The Lights are Out

We spent the night in another part of the island, sitting on a hillside watching a fiery sunset from above the clouds.

Cars from the clouds, Vilaflor, Tenerife

At one point, below us a plane emerged from the blue bank of fluffy but threatening clouds at the same time and nearly the same place as a car’s headlights. At least from our position it looked as though it was nearly the same place. Curious.

Above us the sky dazzled with constellations.

This morning someone had painted it a dull grey.

Drizzle and low mist accompanied us on the drive home through the mountains. We sprinted through watery bullets to the sanctuary of the house… and discovered the electricity was off, the main switch tripped. Heavy rain was the culprit. Whilst we enjoyed ourselves above the clouds, their contents had been making mischief.

I flicked the switch and it jumped back to its mutinous non-working position.

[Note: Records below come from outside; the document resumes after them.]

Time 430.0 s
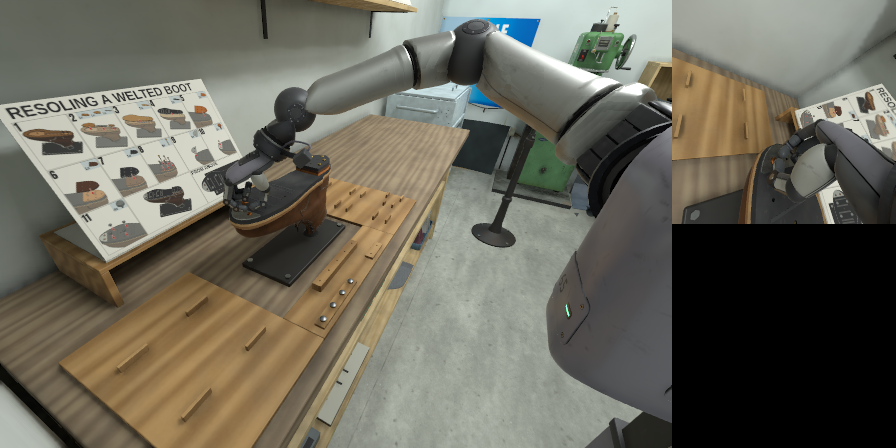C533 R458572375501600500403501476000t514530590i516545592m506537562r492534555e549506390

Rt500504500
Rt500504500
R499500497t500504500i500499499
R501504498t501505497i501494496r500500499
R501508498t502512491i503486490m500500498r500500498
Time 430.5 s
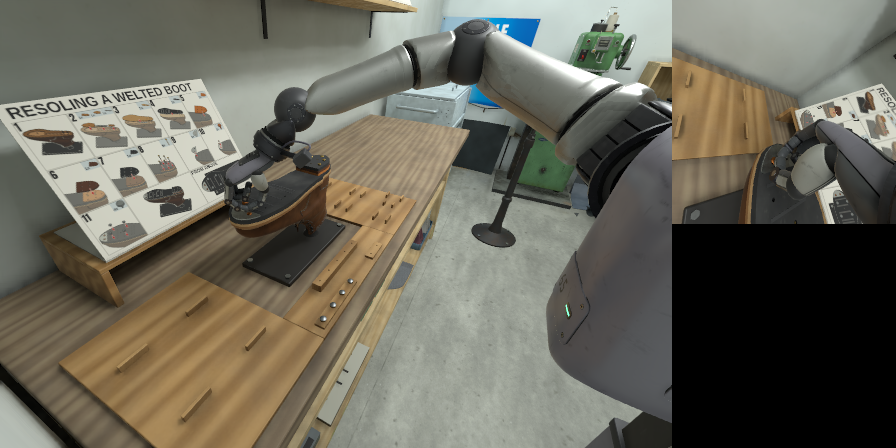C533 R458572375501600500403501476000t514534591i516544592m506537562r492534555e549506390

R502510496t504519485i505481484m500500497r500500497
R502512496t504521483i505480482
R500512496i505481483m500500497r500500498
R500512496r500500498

I tried again and it immediately flicked off again.

This was a problem.

The electricity company had recently installed a new meter on the road about 100 metres away. Don’t ask me why our electricity meter should be there, it just is. ‘Improvements’ here can often result in the opposite, so the first thing I did was to check it hadn’t malfunctioned. It hadn’t.

A red light bleeped a clear message. ‘It’s not my fault.’

The second suspect was a socket under the avocado tree in the garden. It’s been a problem in the past. If not positioned properly, rainwater seeps in and trips the electricity.

On my way to the suspect tree I met my neighbours talking to an unfamiliar man who seemed to know a lot about electricity (I don’t). He advised me to carry out an elimination process, switching certain areas on and off and trying the main switch to identify where the problem was. It seemed a sound and simple idea.

A couple of clicks later and the avocado tree was found guilty as suspected.

The electricity is back on, and so is the rain.

In the garden, a plug socket underneath an avocado tree sits encased in a plastic bag under the protection of the bottom part of an eight litre plastic water bottle.

This primitive contraption will determine whether we will have light tonight.